Re: Which vmdk after volume restore

I appreciate your opinion but I do not agree.

Of course we have a separate backup solution (Veeam) which we use for replication, off-site replication, backup, off-site backup, etc. But Veeam-ing is a bit more disruptive and takes more time than a simple storage snapshot which has the added benefit of quickly creating an app-consistent restore point. Because of no Veeam integration with storage snapshots (in case of Nimble) we usually schedule replication once every 2-3 hours. Now, with Nimble, we have seen the opportunity of reducing the RPO to 30 mins with minimum impact on production VMs (rarely we see a ping drop when quiescing). This also reduces RPO when recovering large SQL dbs.

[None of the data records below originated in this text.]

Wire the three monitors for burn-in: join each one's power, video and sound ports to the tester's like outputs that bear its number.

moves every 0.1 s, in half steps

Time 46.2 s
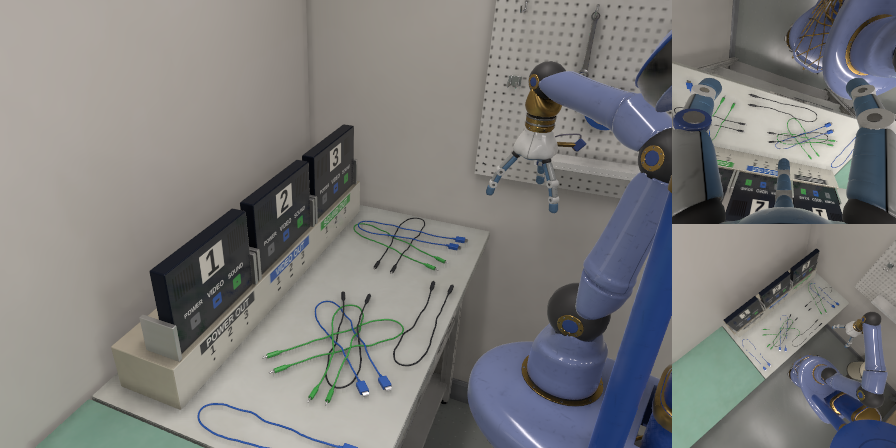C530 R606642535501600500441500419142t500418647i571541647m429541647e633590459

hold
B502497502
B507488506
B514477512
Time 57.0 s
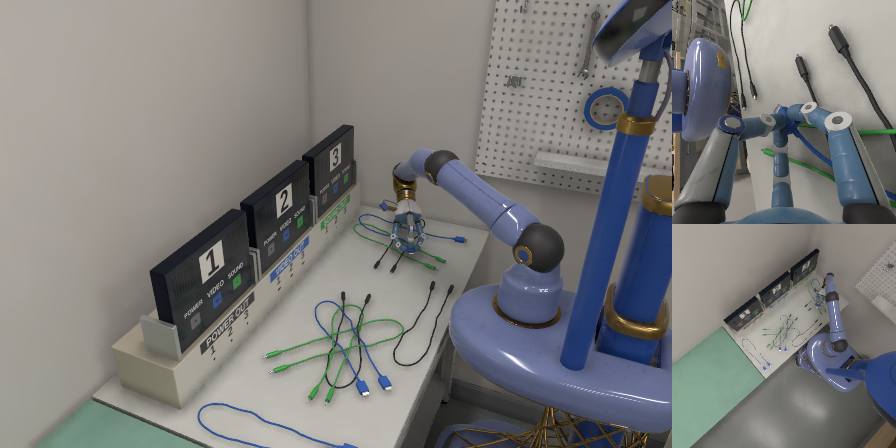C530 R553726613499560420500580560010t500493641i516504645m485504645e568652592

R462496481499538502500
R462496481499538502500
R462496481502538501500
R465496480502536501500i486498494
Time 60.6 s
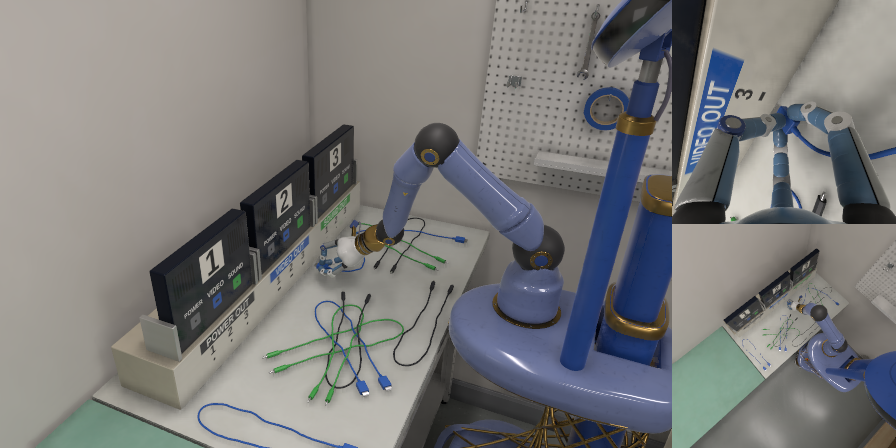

Up until now we did not see the risk you mentioned as Nimble simply triggers a vmware procedure which should be stable enough to succeed every time. After that snasphot you can return to it and decide to go crash consistent route (just by powering on the respective vm or mounting the running vmdk) or go the app consistent route by selecting the proper vmdk. In the past, we had situations when exchange 2010 would not mount a DB that was restored from a simple vmware snapshot. To be able to mount it we lost time with checking and redo-ing logs, thus defeating every procedure and equipment we had in place for these kind of situations.

Lastly, I usually design our infrastructure or internal procedures based on what tools I have available on site or are available for purchase. I do not decide on a target objective or design and purchase around it. So going with Nimble, which heavily markets vmware integration and backup/restore abilities of their storage, opened up these options. Now I am looking for proper ways to put them to work and decide on internal procedures for different scenarios.